Alexandra sighed, rubbing at her temples as if she could press the memory from her mind. "I didn’t mean for it to happen."

"But it did."

"And now I have to live with it."

"Or," Mrs. Greaves said gently, "you could embrace it."

Alexandra stared at her reflection. Her breath fogged the glass for a heartbeat, blurring her features until all she could see was the outline of uncertainty. She looked pale, her hair damp and curling at the ends—a woman caught between the storm and its aftermath.

Rain had a way of revealing things.

And for one brief moment beneath that ancient oak—the same place where she'd laughed like a girl in the rain and kissed like a woman unafraid—she had felt something terrifyingly real.

What if she was wrong about him? What if accepting that kiss meant surrendering more than just her heart—what if it meant trusting someone not to break it? And what if—just this once—it was worth the risk?

Now she had to decide what to do with it. Outside her window, the rain continued to fall, soft now—gentler, like the memory of a kiss. Somewhere in the garden, the old oak still stood, branches dripping, roots deep and enduring. Alexandra imagined the bark damp against her palm, the grounding solidity of it beneath her fingertips. There was comfort in its constancy, clarity in its quiet presence. It had stood through storms and still reached for the sky—perhaps she could, too. And she wondered: could something as wild and unexpected as love take root in her, too?

Chapter 5

By the time Alexandra awoke the next morning, the storm had moved on.

Outside her window, the sky stretched clear and blue as if the heavens themselves meant to erase all traces of the previous day’s chaos. But the gossiping tongues of the ton were not so easily stilled. Alexandra could feel their whispers like invisible fingertips on the back of her neck—prickling, invasive. The imagined heat of their judgment made her spine straighten as if steeling herself against a storm more insidious than rain.

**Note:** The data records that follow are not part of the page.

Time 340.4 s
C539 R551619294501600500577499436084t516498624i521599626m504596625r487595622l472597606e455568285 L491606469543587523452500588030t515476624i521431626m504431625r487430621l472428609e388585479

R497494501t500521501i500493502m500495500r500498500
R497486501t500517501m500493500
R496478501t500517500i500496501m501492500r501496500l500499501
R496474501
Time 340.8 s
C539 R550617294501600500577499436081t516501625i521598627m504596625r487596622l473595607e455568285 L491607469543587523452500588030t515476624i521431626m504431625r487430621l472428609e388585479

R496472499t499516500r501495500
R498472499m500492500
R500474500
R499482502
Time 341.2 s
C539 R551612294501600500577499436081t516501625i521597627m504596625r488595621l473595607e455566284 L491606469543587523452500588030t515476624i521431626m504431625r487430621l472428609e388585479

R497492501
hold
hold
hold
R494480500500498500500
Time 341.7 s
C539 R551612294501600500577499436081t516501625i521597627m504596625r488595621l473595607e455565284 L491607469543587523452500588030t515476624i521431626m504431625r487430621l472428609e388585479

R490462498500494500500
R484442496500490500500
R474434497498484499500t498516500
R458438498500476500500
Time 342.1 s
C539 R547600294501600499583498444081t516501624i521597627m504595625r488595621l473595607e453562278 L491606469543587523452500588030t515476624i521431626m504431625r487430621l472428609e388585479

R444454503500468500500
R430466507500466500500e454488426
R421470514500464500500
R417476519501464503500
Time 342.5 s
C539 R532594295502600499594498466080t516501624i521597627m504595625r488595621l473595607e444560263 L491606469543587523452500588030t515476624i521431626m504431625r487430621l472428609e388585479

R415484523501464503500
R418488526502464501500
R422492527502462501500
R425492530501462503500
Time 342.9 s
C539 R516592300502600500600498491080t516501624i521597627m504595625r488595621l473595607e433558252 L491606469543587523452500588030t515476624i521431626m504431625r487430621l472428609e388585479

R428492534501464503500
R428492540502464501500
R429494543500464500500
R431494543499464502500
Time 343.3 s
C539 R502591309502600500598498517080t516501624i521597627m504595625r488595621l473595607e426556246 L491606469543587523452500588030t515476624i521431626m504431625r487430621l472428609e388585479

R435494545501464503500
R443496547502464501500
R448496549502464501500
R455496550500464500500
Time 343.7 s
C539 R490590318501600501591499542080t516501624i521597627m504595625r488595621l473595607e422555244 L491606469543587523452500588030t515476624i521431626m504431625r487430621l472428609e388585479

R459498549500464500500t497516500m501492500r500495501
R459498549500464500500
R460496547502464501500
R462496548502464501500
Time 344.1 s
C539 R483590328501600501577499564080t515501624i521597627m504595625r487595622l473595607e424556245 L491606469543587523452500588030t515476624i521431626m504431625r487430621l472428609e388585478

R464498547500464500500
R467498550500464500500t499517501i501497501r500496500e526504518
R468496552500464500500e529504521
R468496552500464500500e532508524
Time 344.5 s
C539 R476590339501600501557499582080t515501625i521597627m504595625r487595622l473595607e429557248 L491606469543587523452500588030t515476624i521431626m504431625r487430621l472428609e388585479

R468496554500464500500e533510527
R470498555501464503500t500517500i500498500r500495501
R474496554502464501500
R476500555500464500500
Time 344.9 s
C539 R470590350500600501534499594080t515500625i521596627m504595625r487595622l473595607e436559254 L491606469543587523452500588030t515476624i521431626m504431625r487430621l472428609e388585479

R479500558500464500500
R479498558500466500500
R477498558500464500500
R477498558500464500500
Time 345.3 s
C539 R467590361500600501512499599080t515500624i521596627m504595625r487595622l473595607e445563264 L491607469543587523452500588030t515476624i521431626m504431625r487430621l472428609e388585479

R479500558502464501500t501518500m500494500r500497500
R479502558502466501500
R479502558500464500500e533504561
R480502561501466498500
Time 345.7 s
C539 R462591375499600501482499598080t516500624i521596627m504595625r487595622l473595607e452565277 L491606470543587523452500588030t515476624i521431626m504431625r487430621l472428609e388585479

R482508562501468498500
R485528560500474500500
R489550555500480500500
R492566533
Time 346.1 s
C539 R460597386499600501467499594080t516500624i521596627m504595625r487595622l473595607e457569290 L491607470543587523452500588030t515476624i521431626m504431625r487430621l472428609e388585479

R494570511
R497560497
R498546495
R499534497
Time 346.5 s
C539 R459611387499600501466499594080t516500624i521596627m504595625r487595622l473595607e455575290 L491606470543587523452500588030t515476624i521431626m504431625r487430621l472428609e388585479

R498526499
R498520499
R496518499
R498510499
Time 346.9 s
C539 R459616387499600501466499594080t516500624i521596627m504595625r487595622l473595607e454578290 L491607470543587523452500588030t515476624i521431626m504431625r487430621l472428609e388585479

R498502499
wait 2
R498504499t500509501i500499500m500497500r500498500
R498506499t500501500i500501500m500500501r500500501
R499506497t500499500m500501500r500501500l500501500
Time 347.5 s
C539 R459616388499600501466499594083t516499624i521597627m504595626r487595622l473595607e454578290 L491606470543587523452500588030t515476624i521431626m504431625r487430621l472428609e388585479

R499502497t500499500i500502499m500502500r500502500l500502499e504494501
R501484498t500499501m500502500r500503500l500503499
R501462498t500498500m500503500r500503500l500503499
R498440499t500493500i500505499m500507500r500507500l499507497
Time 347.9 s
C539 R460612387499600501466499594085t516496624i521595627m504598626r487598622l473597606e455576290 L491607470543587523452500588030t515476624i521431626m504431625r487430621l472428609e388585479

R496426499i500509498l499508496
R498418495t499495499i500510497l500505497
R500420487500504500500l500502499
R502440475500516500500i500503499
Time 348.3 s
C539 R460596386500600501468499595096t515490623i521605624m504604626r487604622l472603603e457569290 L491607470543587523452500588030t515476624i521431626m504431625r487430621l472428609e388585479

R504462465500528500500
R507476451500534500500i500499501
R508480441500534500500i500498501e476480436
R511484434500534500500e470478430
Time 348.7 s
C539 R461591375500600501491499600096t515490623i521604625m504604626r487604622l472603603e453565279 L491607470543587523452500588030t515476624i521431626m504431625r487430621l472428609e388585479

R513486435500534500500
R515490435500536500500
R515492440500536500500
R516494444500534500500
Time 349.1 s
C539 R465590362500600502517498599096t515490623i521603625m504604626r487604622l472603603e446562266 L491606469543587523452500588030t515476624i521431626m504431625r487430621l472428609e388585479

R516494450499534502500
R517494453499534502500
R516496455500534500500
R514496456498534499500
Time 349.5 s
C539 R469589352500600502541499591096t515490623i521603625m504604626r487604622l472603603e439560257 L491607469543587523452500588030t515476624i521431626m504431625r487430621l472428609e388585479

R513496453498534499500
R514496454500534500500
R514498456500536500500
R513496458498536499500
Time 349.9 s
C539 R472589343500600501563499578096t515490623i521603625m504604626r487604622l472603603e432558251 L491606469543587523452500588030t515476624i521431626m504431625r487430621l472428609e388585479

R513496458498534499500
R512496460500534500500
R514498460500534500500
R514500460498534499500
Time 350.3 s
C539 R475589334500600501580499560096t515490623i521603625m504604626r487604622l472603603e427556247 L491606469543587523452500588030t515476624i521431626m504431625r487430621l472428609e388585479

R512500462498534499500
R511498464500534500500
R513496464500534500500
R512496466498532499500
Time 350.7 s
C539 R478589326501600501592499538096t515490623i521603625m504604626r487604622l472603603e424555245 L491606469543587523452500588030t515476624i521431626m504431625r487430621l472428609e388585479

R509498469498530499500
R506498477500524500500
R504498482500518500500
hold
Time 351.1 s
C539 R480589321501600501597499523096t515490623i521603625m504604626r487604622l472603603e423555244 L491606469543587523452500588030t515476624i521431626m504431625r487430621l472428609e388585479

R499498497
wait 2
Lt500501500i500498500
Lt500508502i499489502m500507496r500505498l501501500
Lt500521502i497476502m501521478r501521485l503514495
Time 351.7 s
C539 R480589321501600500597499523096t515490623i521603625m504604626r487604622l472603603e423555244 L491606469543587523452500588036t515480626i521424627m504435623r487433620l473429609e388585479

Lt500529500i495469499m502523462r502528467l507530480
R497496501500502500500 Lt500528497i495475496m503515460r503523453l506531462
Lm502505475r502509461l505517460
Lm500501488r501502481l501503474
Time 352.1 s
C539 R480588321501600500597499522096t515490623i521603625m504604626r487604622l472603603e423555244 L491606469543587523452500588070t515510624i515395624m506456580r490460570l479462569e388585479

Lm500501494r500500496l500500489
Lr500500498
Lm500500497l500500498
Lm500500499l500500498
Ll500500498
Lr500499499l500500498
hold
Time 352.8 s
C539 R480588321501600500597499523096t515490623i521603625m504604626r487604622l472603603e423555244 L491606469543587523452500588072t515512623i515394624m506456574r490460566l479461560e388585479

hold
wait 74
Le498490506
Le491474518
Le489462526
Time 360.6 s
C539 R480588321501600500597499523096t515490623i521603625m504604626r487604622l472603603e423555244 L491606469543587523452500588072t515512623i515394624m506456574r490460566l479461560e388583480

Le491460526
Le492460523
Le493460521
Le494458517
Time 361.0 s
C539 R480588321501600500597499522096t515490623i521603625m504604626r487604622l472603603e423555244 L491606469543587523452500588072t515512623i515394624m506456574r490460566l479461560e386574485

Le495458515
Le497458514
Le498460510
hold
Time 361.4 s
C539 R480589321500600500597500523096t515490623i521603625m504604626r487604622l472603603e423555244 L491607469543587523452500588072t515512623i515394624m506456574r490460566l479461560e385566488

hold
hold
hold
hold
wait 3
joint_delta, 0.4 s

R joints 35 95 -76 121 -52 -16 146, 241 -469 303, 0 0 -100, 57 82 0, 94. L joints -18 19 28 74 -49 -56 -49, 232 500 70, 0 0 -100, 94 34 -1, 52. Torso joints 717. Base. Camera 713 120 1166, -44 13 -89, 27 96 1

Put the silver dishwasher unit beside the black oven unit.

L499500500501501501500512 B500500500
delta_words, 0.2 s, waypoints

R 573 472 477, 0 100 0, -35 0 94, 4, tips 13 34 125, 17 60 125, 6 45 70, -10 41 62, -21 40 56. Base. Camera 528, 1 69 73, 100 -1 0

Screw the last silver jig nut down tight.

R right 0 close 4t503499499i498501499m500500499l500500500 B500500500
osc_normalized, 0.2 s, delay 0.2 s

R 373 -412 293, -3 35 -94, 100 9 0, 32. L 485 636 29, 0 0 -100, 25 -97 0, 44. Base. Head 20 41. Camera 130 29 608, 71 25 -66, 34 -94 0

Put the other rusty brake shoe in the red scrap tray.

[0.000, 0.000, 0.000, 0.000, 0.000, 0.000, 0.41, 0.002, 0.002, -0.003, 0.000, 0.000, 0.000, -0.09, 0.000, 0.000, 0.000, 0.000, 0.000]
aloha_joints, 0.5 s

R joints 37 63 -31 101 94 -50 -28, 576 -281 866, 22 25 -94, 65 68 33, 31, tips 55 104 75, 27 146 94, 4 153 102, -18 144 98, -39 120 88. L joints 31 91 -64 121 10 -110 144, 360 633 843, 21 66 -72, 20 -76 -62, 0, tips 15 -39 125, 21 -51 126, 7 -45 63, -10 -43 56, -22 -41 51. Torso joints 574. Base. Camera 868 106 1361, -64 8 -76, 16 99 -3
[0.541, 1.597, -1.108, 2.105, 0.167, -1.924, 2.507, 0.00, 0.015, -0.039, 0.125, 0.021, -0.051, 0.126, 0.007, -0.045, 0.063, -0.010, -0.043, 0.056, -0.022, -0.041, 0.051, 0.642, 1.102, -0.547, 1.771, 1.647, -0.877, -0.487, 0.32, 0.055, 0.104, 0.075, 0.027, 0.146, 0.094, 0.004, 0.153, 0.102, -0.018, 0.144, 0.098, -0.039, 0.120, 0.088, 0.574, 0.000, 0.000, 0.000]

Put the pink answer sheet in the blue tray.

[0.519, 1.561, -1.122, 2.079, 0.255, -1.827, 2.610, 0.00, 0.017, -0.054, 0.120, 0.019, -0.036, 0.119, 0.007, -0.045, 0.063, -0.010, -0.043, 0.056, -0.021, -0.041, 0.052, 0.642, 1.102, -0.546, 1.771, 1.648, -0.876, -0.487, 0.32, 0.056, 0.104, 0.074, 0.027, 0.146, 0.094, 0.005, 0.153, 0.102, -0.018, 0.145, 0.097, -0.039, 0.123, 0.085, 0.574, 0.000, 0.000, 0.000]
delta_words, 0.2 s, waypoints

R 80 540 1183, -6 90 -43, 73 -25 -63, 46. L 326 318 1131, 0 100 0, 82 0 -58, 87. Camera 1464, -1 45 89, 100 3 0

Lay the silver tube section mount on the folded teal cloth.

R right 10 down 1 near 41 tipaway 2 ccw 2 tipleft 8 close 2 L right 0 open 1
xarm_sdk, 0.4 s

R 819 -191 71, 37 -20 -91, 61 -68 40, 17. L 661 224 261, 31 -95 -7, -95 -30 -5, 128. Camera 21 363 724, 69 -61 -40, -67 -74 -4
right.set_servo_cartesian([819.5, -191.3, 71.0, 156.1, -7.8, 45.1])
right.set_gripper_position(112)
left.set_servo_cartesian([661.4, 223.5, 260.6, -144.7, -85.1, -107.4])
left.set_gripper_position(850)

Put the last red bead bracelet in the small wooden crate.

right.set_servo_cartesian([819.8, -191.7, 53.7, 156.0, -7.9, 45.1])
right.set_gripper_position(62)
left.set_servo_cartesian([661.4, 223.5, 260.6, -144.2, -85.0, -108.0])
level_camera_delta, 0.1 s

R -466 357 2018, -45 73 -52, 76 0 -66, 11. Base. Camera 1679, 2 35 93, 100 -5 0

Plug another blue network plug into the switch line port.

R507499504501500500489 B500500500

Alexandra had barely finished her morning tea, her fingers tightening slightly around the delicate porcelain cup when Louisa burst through the front door of the Peregrine townhouse, cheeks flushed and bonnet askew.

“It’s everywhere,” Louisa announced, skidding into the drawing room like a harried footman.

Alexandra flinched, nearly spilling what remained of her tea. Her pulse quickened with the certainty that whatever “it” was, it would not bode well for her.

“What is?” Alexandra asked, though she already knew. Dread pooled low in her stomach.